Jing Jinlian1(), An Xiaodong1, Liu Lingling1, Li Shiping1(), Zheng Qinping1, Huang libo2, Mao Qiaoqiao3   

  1. 1Wheat Research Institute, Shanxi Academy of Agricultural Sciences, Linfen 041000, Shanxi , China
    2Xiangfen Agricultural Bureau in Shanxi Province, Xiangfen 041500, Shanxi, China
    3Quwo Seed Management Station in Shanxi Province, Quwo 043400, Shanxi, China
  • Received:2019-04-22 Revised:2019-06-24 Online:2020-12-20 Published:2020-12-23
  • Contact: Li Shiping E-mail:lishiping851@163.com

Abstract:

The aim of the crop regional test is to identify the production potential, stable yield and regional adaptability of new varieties (or strains). Though the field investigations and indoor plant laboratory tests are numerous, the conclusions are always to rank the yield and describe other characters, lacking an overall score representing the comprehensive character performance of the strains. This study introduced the entropy weight method of wheat regional test, and set up a comprehensive performance evaluation index system of wheat, including the target layer, criterion layer and index layer. And the target layer is the comprehensive character expression of the tested materials.
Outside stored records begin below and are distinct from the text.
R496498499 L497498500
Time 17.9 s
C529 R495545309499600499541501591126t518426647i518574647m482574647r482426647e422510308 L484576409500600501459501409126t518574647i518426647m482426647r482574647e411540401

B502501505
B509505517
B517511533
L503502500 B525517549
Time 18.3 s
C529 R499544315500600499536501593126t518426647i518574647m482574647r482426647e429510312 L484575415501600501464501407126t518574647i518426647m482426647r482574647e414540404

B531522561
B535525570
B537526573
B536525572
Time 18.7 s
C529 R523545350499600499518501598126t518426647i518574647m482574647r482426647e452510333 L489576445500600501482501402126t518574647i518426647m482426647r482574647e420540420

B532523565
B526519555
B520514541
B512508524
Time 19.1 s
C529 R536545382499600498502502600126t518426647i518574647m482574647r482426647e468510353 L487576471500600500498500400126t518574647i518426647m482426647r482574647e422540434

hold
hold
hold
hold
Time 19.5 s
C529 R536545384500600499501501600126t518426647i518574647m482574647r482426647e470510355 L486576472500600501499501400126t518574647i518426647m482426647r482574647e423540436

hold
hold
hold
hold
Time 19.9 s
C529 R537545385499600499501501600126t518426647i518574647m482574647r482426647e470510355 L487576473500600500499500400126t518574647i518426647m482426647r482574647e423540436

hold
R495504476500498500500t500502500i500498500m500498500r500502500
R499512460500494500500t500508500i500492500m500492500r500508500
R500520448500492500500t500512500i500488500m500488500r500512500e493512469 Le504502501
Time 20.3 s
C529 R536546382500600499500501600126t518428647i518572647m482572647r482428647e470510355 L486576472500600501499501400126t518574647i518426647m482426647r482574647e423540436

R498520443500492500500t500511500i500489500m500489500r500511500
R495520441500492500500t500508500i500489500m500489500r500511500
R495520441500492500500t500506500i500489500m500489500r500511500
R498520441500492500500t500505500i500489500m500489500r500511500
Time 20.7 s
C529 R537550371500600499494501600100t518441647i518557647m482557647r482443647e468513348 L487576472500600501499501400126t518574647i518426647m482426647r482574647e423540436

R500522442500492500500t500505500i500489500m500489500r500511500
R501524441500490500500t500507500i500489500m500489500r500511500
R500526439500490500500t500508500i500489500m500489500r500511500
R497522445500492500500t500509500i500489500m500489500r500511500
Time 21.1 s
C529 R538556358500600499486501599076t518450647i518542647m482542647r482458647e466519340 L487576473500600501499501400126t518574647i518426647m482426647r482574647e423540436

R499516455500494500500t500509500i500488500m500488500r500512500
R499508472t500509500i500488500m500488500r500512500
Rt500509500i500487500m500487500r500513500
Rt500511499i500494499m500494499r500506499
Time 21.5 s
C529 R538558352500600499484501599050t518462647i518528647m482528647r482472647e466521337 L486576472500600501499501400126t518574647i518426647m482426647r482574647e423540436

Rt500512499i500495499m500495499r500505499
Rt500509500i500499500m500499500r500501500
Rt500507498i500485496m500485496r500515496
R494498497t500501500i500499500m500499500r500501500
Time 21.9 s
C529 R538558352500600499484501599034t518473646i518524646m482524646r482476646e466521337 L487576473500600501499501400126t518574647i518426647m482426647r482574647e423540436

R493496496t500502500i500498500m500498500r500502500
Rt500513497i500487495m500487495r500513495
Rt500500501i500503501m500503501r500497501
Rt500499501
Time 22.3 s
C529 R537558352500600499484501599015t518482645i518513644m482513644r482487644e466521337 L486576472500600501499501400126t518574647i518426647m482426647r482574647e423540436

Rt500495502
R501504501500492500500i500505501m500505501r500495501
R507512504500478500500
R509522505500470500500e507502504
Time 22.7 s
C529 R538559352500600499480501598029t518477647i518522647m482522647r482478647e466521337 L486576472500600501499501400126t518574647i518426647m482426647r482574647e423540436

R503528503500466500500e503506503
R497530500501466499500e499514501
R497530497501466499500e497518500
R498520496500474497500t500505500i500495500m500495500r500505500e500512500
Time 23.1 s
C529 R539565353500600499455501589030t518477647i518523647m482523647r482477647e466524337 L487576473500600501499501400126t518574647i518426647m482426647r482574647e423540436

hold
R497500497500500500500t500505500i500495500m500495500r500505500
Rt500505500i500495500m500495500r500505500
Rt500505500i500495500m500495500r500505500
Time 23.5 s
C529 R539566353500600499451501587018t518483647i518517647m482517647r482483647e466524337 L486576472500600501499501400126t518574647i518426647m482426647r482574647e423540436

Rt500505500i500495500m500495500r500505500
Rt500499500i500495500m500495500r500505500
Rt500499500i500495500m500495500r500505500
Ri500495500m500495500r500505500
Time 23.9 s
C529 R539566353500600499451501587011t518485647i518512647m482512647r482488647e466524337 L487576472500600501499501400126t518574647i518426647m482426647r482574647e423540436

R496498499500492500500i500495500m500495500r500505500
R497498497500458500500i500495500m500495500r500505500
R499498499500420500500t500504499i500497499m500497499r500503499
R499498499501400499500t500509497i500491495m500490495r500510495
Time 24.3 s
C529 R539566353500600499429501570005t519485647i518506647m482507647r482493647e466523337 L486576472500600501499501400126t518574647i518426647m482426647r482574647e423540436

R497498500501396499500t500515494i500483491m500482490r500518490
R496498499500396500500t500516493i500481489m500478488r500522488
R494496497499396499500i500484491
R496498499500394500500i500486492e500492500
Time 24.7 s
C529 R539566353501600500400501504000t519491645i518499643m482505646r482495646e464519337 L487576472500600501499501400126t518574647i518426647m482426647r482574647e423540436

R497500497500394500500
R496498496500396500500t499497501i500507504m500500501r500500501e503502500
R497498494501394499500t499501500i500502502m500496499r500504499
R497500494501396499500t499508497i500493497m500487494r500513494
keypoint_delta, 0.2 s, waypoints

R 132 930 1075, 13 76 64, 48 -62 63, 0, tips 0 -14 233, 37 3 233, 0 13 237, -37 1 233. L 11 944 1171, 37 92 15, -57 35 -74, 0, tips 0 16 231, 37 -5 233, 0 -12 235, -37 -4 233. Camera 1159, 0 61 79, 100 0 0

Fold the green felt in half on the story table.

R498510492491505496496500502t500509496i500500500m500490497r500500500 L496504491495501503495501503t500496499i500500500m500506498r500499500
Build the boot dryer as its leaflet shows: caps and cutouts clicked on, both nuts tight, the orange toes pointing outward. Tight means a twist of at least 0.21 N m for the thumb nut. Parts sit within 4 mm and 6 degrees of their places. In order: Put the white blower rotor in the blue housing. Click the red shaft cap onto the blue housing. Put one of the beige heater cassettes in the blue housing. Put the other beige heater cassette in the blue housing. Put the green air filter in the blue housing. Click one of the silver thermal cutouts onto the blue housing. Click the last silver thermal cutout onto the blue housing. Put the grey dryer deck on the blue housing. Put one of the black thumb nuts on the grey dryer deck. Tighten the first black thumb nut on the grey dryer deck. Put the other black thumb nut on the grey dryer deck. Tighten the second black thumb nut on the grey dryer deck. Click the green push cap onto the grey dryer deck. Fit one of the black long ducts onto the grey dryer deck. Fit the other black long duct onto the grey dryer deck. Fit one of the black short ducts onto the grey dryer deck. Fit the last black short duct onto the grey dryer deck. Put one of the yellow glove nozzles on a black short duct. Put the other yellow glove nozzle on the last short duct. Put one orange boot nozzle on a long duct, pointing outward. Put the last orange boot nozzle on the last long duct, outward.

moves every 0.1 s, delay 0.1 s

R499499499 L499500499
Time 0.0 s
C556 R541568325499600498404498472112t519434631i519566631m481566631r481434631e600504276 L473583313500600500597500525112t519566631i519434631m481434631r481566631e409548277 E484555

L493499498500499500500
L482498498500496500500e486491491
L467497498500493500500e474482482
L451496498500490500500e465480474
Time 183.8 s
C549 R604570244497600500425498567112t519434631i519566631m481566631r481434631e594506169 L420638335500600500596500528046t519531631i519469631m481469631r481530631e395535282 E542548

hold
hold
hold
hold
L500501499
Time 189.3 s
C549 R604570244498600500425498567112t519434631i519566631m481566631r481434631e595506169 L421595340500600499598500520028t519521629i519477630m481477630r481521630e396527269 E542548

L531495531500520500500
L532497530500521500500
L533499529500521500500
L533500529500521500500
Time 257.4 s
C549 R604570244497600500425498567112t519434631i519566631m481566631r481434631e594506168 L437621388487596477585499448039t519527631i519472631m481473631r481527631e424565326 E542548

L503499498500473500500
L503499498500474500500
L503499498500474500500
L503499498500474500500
The criterion layer includes field recorded characters, grain characters and yield characters, and the index layer is composed of 16 indexes. By calculating the weight value and transformation value of each index, the score value of each index could be obtained. The score value represents the comprehensive performance of a strain in the regional test, which could be used for the comparison of varieties (strains). Thus, the entropy weight method can be an objective evaluation method in the regional test of crops.